Some tillage farmers have had their farm machinery stolen during the war. Through the machinery’s GPS systems, the farmers can see that their stolen combines have now been transported back to Russia where they presume, they will be used by farmers from the “enemy country”.

Dmytro Skornyakov, CEO of Harveast, a Ukrainian farm company with land near Mariupol and Bucha, told the Irish Farmers Journal that Russian soldiers “stole everything, all machinery and all grain” from his farm.

He said over 75% of the farm’s 130,000ha is “either occupied or mined by Russian soldiers” and that they will not be able to remove the mines from this land for many years.

A divide appears to be forming where farmers in the west, away from the most severe conflict, are moving to increase production while farmers in the worst impacted areas of Ukraine continue to face greater challenges.

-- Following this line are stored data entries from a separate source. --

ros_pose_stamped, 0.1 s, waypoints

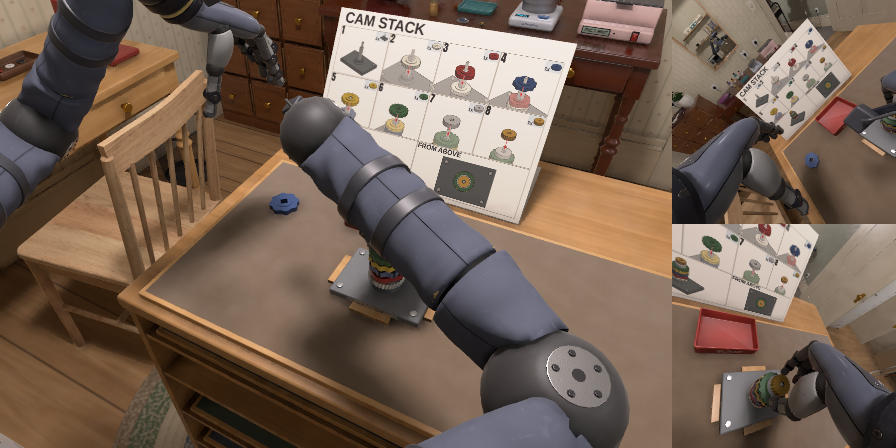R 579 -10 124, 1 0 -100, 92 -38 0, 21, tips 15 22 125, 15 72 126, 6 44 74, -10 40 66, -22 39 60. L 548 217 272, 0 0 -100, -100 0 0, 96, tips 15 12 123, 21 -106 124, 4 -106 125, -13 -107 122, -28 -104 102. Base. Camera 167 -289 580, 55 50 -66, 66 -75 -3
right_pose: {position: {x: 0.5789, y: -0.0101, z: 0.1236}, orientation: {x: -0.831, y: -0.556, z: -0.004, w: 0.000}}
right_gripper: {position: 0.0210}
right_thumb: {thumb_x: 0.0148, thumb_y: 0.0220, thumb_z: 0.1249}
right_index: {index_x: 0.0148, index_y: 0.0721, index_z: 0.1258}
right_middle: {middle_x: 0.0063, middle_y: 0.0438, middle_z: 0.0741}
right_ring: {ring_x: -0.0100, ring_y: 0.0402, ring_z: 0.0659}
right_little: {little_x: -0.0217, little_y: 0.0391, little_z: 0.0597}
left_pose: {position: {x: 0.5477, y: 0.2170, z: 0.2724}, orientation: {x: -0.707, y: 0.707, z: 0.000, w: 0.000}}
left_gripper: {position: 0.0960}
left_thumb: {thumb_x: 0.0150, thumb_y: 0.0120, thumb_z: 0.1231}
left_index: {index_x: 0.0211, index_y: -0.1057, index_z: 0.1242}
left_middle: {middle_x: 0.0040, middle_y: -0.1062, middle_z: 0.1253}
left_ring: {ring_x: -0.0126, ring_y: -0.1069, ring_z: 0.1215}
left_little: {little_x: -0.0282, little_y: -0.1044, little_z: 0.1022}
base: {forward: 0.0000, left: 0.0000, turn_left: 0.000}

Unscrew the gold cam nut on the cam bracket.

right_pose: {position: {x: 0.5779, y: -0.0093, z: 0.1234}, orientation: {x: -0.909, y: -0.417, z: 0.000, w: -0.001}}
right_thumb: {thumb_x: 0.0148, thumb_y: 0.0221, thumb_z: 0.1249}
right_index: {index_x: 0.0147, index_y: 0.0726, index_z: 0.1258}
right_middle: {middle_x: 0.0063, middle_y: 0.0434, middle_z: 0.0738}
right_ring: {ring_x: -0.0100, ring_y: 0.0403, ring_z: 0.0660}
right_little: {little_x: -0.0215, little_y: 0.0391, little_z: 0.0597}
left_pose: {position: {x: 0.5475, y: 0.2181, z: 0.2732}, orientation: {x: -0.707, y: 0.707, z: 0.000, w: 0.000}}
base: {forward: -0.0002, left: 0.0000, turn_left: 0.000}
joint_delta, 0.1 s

Cattle encountering a missile in Chernihiv Oblast, Ukraine after being let lose from sheds bombed by Russian forces to fend for themselves. \ Kees Huizinga

Skornyakov described how his farm leases much of its machinery. He said: “One of our bigger [lease] companies has started to take the machinery back and this is a big threat. They just want to take all the machinery to western Ukraine just to be in a safe place but it means that in our region, we will not be able to seed at all.”

In analysis seen by the Irish Farmers Journal, Ukraine’s Association of Milk Producers (AMP) reports that 800 commercial dairy farms have been affected by the war.

Many of these farmers have been unable to access milk processors, have run out of fodder to feed stock or have had cattle killed and infrastructure destroyed by Russian soldiers and bombs.

The association predicts that overall, Ukraine’s milk production will decrease by 19.5% in 2022, from 2.75m tonnes to 2.21m tonnes.

Within this, AMP sees a greater reduction in the level of milk actually processed in 2022, dropping by 22.6% to 1.92m tonnes.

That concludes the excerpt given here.